La jeunesse, qui dure jusqu’à l’âge de vingt ou vingt-cinq ans, est le stade « qui assure l’ajustement final de la part de l’individu lui-même avec les caractéristiques fondamentales de la vie ». C’est le moment où la croissance de l’individu et le développement effectif de la race humaine dans l’histoire se rejoignent[46]. Dewey divise ce stade en deux périodes distinctes : « celle de la puberté (pubescence) » qui s’étend entre « l’âge de treize et dix-huit ans » ; et celle « celle de l’adolescence proprement dite »[47]. La puberté est une « période d’élargissement considérable de la sphère des intérêts, de la portée des idées et des stimuli d’action »[48]. Le jeune individu voit notamment naître en lui un « intérêt pour l’analyse réfléchie », un intérêt « introspectif » et un « intérêt esthétique conscient »[49]. L’adolescence, quant à elle, est « la période réflexive » (reflective period) : c’est à partir de ce moment que l’individu cherche à contribuer à l’avancement de la connaissance et à l’amélioration de la société : « En histoire, en littérature, en science, la tendance à ce moment consiste à voir des touts plus larges (larger wholes), à essayer de rassembler les faits autrement éparses et à les regrouper au sein d’un tout compréhensif (comprehensive whole) »[50]. Le centre de gravité des intérêts se déplace de l’individu lui-même vers la race : l’adolescent « tend à dépasser les limites de ses expériences particulières » et « à découvrir et à se perdre dans le monde de l’humanité »[51]. À ce moment, le jeune individu achève la reconstruction de l’expérience de la race humaine à proprement parler et se met à contribuer activement à la construction de cette expérience.

Ces quatre stades du développement de l’enfant sont, en vertu du principe de continuité de l’expérience, étroitement corrélés aux étapes par lesquelles l’humanité est passée à travers l’histoire.
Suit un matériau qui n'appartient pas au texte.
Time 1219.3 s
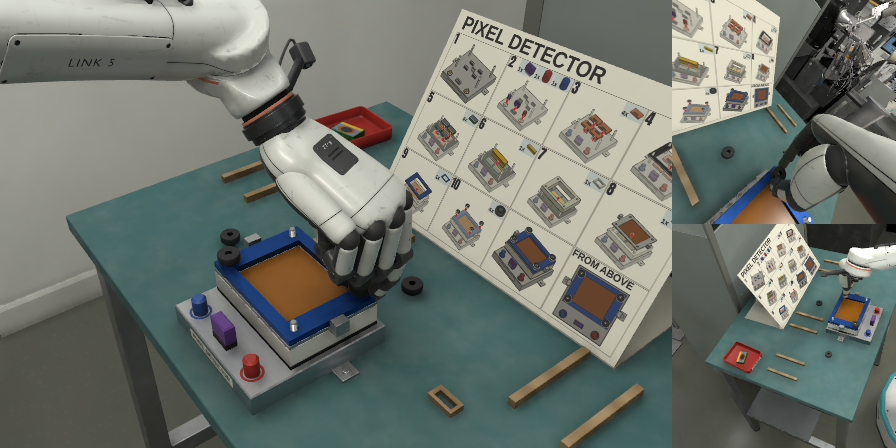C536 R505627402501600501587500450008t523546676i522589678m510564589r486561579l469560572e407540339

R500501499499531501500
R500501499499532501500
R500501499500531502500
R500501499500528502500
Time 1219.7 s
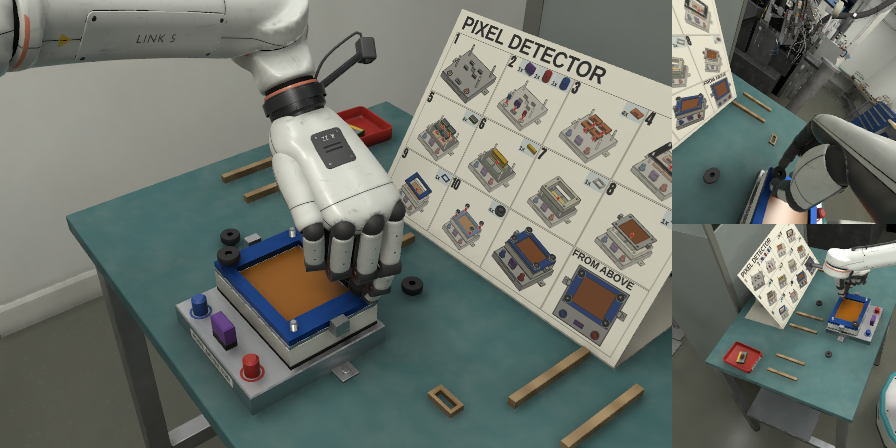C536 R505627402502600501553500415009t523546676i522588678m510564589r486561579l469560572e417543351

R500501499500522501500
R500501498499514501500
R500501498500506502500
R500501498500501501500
Les stades du développement de l’esprit humain

En 1900, dans un article intitulé « Quelques stades de la pensée logique » et publié dans The Philosophical Review, Dewey aborde la question des stades de la croissance de la pensée humaine. Dans cet article, le philosophe, réaffirmant l’existence d’une corrélation entre les stades du développement de l’enfant et ceux de la race, expose « une variété de modes de pensée, aisément reconnaissables dans le progrès de la race et de l’individu »[52]. Le terme de progrès est à interpréter au sens fort puisque ces modes de pensée sont présentés par Dewey comme autant d’étapes successives : il s’agit des « principaux stades par lesquels la pensée (…) passe effectivement pour parvenir à son fonctionnement le plus effectif »[53]. C’est donc une véritable typologie des stades du développement de l’esprit humain à travers l’histoire que le philosophe propose dans une perspective évolutionniste. Dewey distingue ainsi quatre stades dans le développement de la pensée logique.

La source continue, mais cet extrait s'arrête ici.